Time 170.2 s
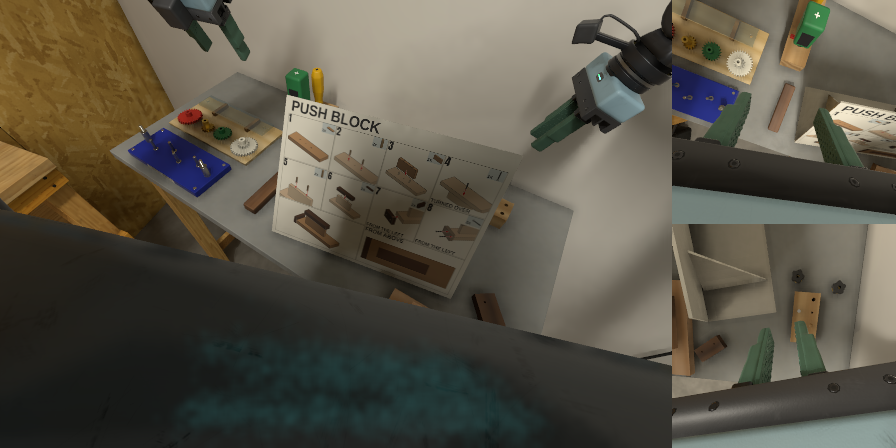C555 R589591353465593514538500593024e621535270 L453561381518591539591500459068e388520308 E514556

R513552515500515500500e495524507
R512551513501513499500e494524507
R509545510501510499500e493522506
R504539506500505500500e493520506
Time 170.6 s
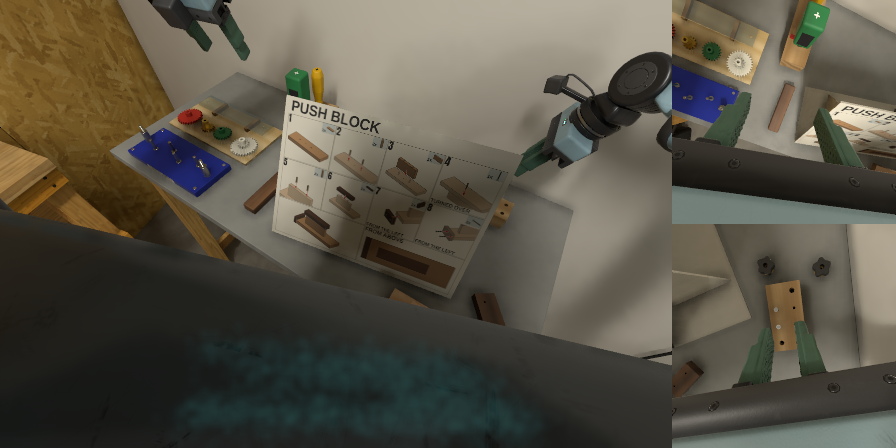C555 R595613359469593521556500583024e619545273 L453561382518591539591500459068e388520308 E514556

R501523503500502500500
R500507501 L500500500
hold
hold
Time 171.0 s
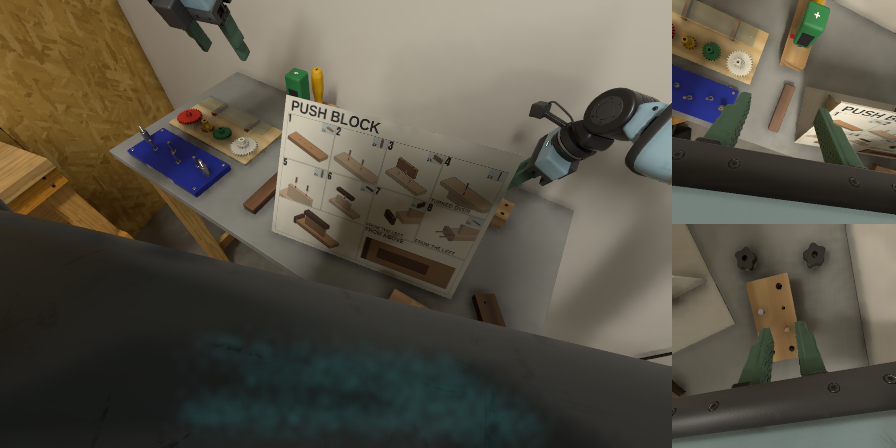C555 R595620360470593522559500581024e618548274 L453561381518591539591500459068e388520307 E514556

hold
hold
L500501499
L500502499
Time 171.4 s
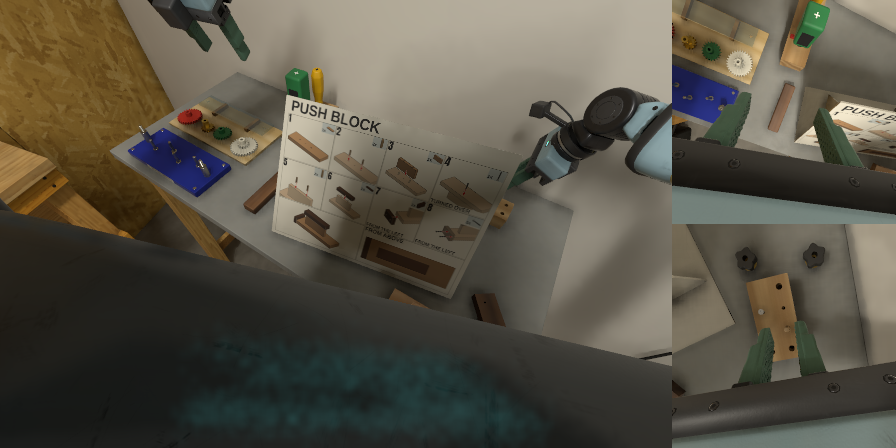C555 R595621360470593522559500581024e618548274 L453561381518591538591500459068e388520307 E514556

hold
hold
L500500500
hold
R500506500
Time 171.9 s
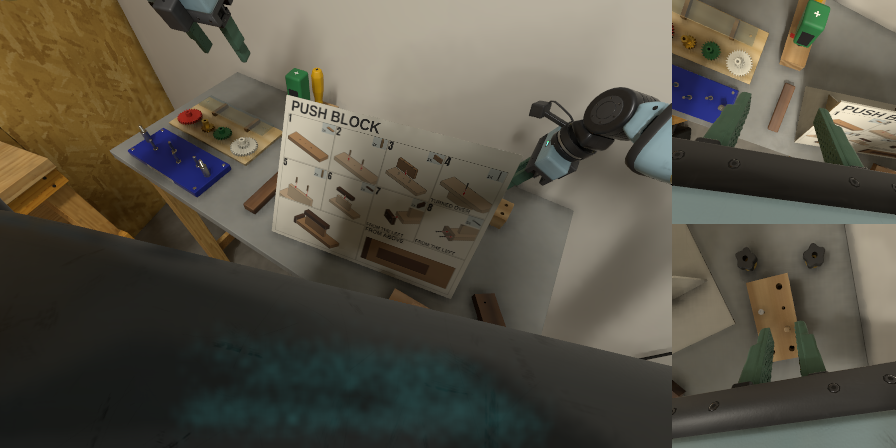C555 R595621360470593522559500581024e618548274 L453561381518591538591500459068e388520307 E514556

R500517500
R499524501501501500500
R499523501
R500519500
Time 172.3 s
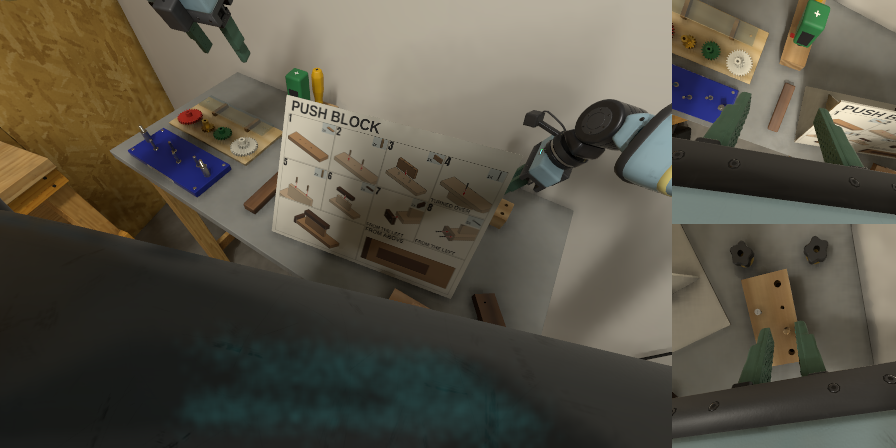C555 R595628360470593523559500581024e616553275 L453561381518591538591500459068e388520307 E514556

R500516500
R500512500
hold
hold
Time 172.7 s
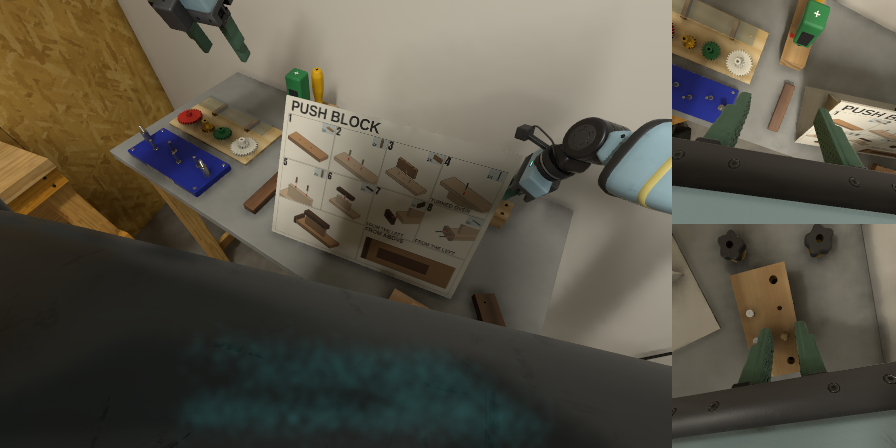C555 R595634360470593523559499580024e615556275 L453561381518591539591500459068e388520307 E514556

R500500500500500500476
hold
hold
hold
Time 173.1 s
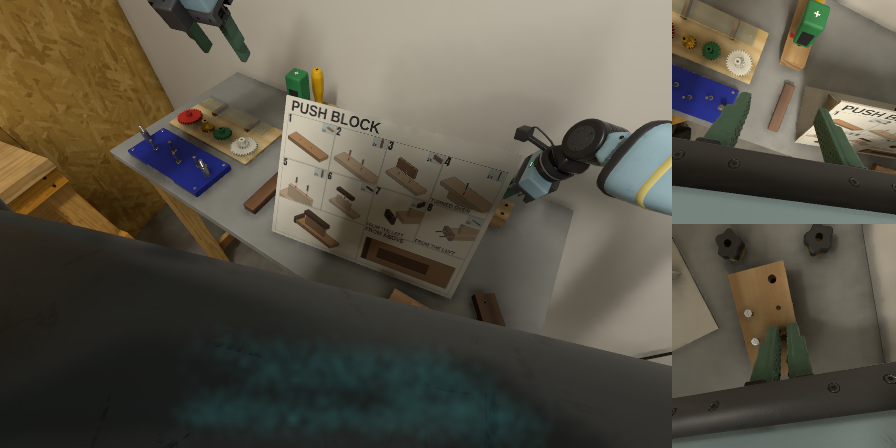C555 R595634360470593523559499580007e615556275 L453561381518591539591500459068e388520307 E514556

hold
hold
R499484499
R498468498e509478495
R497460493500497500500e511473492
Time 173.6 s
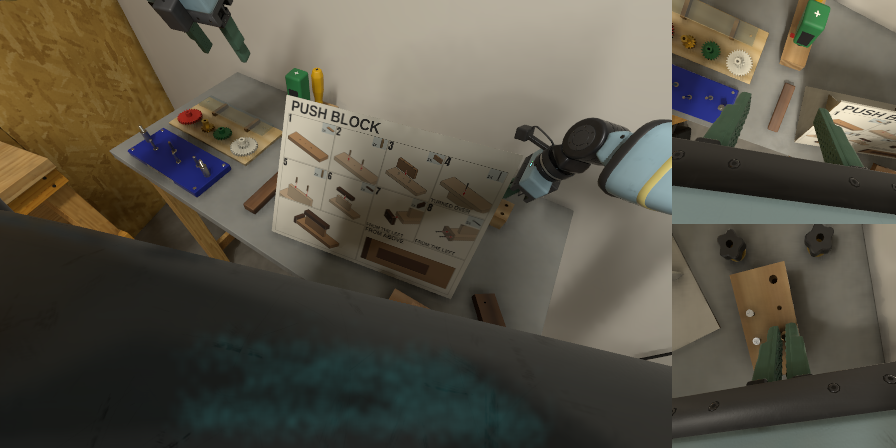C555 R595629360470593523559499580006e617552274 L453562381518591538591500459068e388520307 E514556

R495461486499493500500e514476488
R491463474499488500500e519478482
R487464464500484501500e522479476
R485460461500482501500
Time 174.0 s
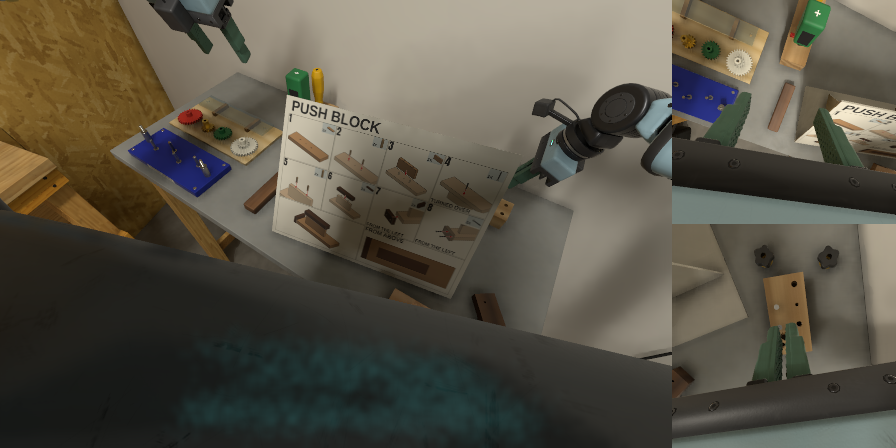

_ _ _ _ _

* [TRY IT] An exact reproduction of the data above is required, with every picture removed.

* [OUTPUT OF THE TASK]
Time 170.2 s
C555 R589591353465593514538500593024e621535270 L453561381518591539591500459068e388520308 E514556

R513552515500515500500e495524507
R512551513501513499500e494524507
R509545510501510499500e493522506
R504539506500505500500e493520506
Time 170.6 s
C555 R595613359469593521556500583024e619545273 L453561382518591539591500459068e388520308 E514556

R501523503500502500500
R500507501 L500500500
hold
hold
Time 171.0 s
C555 R595620360470593522559500581024e618548274 L453561381518591539591500459068e388520307 E514556

hold
hold
L500501499
L500502499
Time 171.4 s
C555 R595621360470593522559500581024e618548274 L453561381518591538591500459068e388520307 E514556

hold
hold
L500500500
hold
R500506500
Time 171.9 s
C555 R595621360470593522559500581024e618548274 L453561381518591538591500459068e388520307 E514556

R500517500
R499524501501501500500
R499523501
R500519500
Time 172.3 s
C555 R595628360470593523559500581024e616553275 L453561381518591538591500459068e388520307 E514556

R500516500
R500512500
hold
hold
Time 172.7 s
C555 R595634360470593523559499580024e615556275 L453561381518591539591500459068e388520307 E514556

R500500500500500500476
hold
hold
hold
Time 173.1 s
C555 R595634360470593523559499580007e615556275 L453561381518591539591500459068e388520307 E514556

hold
hold
R499484499
R498468498e509478495
R497460493500497500500e511473492
Time 173.6 s
C555 R595629360470593523559499580006e617552274 L453562381518591538591500459068e388520307 E514556

R495461486499493500500e514476488
R491463474499488500500e519478482
R487464464500484501500e522479476
R485460461500482501500
Time 174.0 s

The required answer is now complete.